Em boa verdade, um burocrata acabaria com o atendimento ao cliente simplesmente por uma questão de princípio. O atendimento ao cliente é uma ineficiência absoluta, para um burocrata. Aliás, um burocrata acabaria também com as flores: são apenas ervas ineficientes, como diz o Rory Sutherland no seu livro ‘Alquimia’. A consideração pelos outros, a sensibilidade para com a humanidade destes, e as relações sociais, em suma, não são uma ineficiência das organizações… são antes a fundação de ambientes organizacionais saudáveis e da sustentabilidade dos negócios. Claro que um burocrata não percebe isto. Por isso é que é um burocrata.
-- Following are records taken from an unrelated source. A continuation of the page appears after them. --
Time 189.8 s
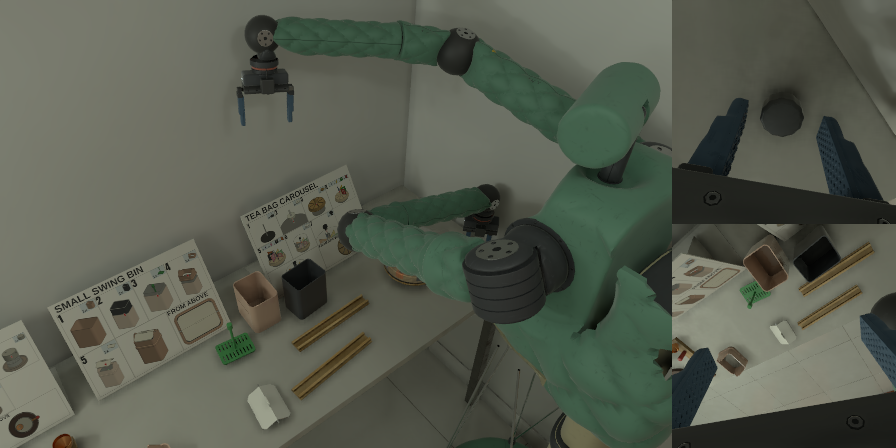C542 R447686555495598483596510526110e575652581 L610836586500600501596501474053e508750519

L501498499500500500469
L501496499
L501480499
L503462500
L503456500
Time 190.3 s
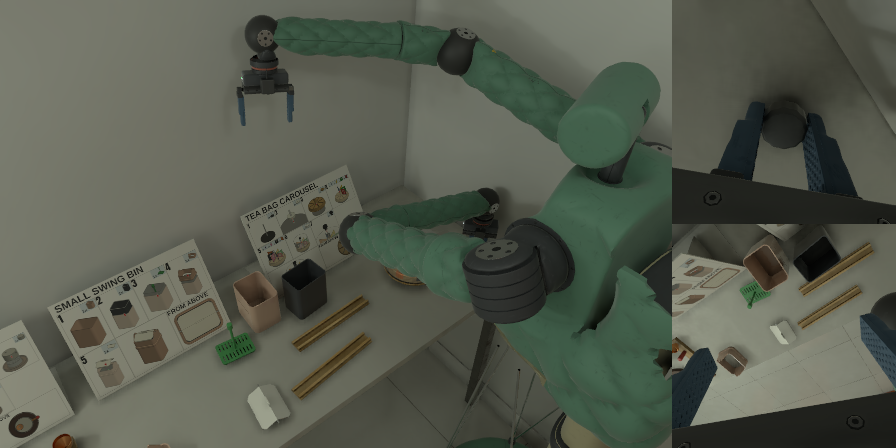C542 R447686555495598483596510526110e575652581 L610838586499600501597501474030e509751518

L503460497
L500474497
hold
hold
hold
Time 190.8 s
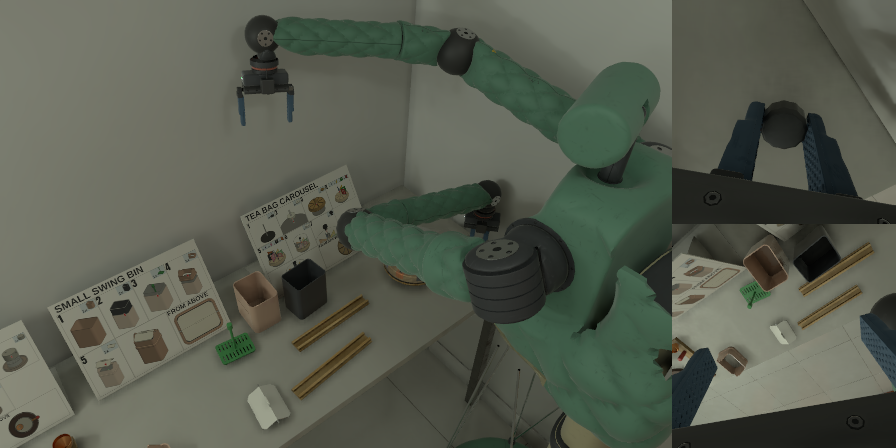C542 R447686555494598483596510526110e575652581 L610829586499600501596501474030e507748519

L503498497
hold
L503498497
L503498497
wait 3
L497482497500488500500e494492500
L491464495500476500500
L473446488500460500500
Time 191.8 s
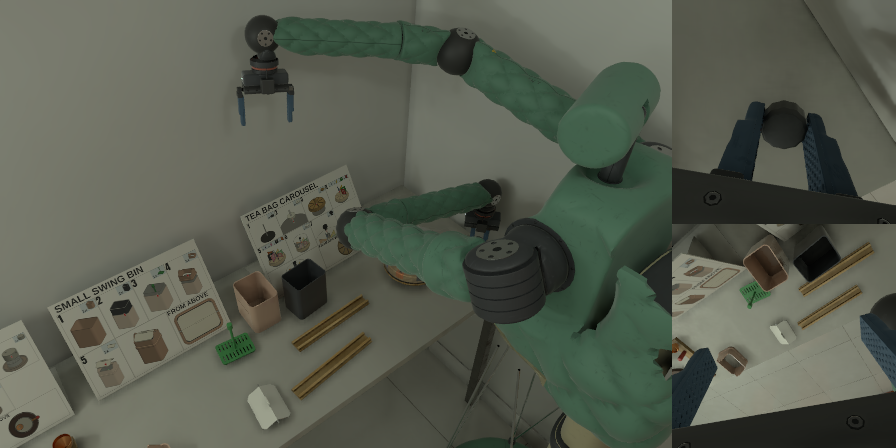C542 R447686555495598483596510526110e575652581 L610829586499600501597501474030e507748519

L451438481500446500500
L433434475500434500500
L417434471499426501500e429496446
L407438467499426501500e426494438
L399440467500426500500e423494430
Respeitar verdadeiramente os clientes implica dar-lhes atenção, estar interessado em os ouvir e fazer o nosso melhor para satisfazer as suas necessidades e desejos. Aliás, estar com um cliente é ser ineficiente por definição (na ótica dos burocratas): é dar-lhe tempo, apoio, conselhos, sorrisos e até wi-fi grátis, sem ter nada em troca.
Um burocrata acredita que coisas como a atenção, a beleza, a indulgência, a confiança, a felicidade dos clientes… entre muitos outros exemplos possíveis relacionados com as idiossincrasias do ser humano… são insignificantes… e são ineficiências até. E os burocratas condicionam-nos a também acreditar nisto. E todos nós assim nos tornamos um bocadinho mais insensíveis aos outros… a cada dia que passa, fruto da quantificação de tudo e da burocratização de tudo. Juntemos a isto a mentalidade do curto prazo e a absoluta subjugação da avaliação do sucesso das organizações em função de resultados estritamente numéricos e redutores… e temos organizações cada vez mais frias e distantes da realidade da vida dos seus trabalhadores e dos consumidores no mercado. Esta falta de humanidade preocupa-me muito mais que as consequências do crescimento da Inteligência Artificial e os perigos que advém desta. E não devo ser o único.